Jun 10, 2008 9:43 am US/Pacific
Cookout Season Recipes
'Tis the season for grilling, cookouts, picnics, and barbeques. Yes, you can be a part of this festive outdoor time and do it "well." If you want to be a part of the fun and avoid the excess fat, consider the following healthier meal choices. The following healthier meal choices are delicious and simple to make. They are certain to be a hit from confirmed carnivore to voracious vegetarian.
Kids love hot dogs and adults do too. Try a variety of meatless versions made from soy and spices. If you're thinking soy may be a stretch for you, consider the many chicken, turkey, salmon, and buffalo dogs. Watch for the missing ingredient - no nitrites! Try to find companies using organic, free-range meats. They are delicious and more earth and body-friendly. Grilling can offer a variety of healthy opportunities - fresh fish like salmon, halibut, trout, and prawns. If you like burgers and are looking for something lighter and healthier give buffalo or turkey a go. If you're even more adventurous, ostrich burgers are light and lean. Don't forget how wonderful grilling vegetables with a little olive oil and garlic can be. Grill lightly and add to any salad or on top of a burger. Also, try to grill over low to medium heat to avoid that burnt charcoal crisp effect. That burnt stuff on your grilled meat can actually be quite harmful to your health.
Cool desserts are a must. Our daughters loves the taste (my wife and I love the ease and health) of organic lemonade "Popsicles." You can buy "Popsicle" forms at just about any grocery store and you can get as creative as you want. Sometimes we'll even make protein smoothie Popsicles - a healthful treat.
We have so many local favorites to choose from, remember all the Farmers Markets around town with fresh vegetables, fruits, and herbs - all grown locally. Support your local farmers or grocery produce section at the same time supporting the health of you and your family.
Recipes
Avocado-Carrot Salad
4 lettuce leaves (red leaf or romaine)
4 carrots, cut into julienne strips or grated
1 medium avocado
½ cup sunflower seeds
Juice of 1 lemon
Dash of sea salt
Pinch of cayenne pepper (optional)
Hijike (soaked in water 6-8 hours)
Tahini sauce dressing
Mash avocado in small bowl, adding lemon, salt and cayenne.
Place lettuce leaves on plate or platter. Spoon ¼ avocado mixture onto lettuce leaves. Cut up Hijike into 1 inch strips and mix with carrots. Spread this on top of the avocado mixture, top with sunflower seeds and optional poppyseed-tahini dressing or dressing of choice
Poppyseed-tahini Dressing
1 cup vegetable or chicken broth
2 cloves garlic, minced
1 cup tahini (roasted or raw)
Juice from 1 lemon
¼ cup plain yogurt (optional)
2 tablespoons poppy seeds
2 tablespoons Bragg's Liquid Aminos or Wheat-free tamari
1 teaspoon flax seed oil
2 tablespoons maple syrup
½ - 1 teaspoon sea salt
Other spice options: pinch cayenne pepper, fresh basil or cilantro, cumin seeds.
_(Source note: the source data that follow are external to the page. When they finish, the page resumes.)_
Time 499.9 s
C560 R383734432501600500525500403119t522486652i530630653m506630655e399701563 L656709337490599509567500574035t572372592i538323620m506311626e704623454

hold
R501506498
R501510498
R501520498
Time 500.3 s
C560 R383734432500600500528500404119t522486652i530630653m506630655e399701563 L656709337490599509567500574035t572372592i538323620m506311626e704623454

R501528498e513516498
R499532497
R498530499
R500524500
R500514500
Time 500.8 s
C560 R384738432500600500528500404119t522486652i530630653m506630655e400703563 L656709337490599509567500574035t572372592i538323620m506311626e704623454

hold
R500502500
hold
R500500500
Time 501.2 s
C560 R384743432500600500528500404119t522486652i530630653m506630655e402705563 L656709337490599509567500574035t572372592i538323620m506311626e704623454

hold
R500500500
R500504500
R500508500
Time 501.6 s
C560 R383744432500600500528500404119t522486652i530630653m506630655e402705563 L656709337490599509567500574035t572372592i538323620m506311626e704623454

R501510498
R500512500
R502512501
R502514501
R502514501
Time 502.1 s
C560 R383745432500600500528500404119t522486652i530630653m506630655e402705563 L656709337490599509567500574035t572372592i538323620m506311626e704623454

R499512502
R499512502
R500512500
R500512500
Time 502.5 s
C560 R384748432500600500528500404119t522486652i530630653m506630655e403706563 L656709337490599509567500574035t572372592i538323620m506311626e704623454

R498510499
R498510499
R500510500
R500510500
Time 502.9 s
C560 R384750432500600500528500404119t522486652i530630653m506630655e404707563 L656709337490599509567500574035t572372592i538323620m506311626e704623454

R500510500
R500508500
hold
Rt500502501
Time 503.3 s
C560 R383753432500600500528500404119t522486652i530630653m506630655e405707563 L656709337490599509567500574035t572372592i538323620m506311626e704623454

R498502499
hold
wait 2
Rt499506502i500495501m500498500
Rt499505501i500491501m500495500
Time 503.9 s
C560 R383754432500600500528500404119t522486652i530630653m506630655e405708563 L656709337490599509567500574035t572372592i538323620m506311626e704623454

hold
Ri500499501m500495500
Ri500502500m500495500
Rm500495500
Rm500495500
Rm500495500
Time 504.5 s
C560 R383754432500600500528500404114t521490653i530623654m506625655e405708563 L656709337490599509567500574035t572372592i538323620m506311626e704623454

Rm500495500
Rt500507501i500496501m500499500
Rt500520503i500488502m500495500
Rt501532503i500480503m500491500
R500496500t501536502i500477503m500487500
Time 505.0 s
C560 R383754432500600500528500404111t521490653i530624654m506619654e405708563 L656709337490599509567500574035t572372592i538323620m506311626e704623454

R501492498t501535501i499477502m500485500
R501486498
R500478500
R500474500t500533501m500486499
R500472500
Combine all ingredients in blender or whisk until smooth. Store refrigerated in a tightly covered jar.
Grilled Thai Chicken with Coconut Almond-butter sauce Marinade:
3 tablespoons water
2 tablespoons wheat-free tamari
1 tablespoon minced peeled fresh ginger
1 garlic clove, minced
1 1/2 pounds skinless, boneless chicken breast
1 red bell pepper, cut into 1 1/2 inch pieces
Sauce:
1/3 cup light coconut milk
3 tablespoons almond butter
1 tablespoon fresh lime juice
2 teaspoons maple sugar
1/4 cup chopped fresh cilantro
Cooking Spray
4 lime wedges
Combine first 7 ingredients in a zip-top plastic bag; seal and marinate in refrigerator 1 hour, turning bag occasionally. Remove chicken and bell pepper from bag; discard marinade.
To prepare sauce, combine coconut milk, almond butter, lime juice, and sugar in a blender, and process until smooth. Stir in cilantro. Set aside.
Prepare grill. Thread chicken and bell pepper onto each of 4 (12-inch) skewers. Place kebabs on grill rack coated with cooking spray. Grill 8 minutes or until done, turning once. Remove from heat. Drizzle each serving with 1-tablespoon almond sauce. Serve with remaining almond butter sauce and lime wedges. Serves 4.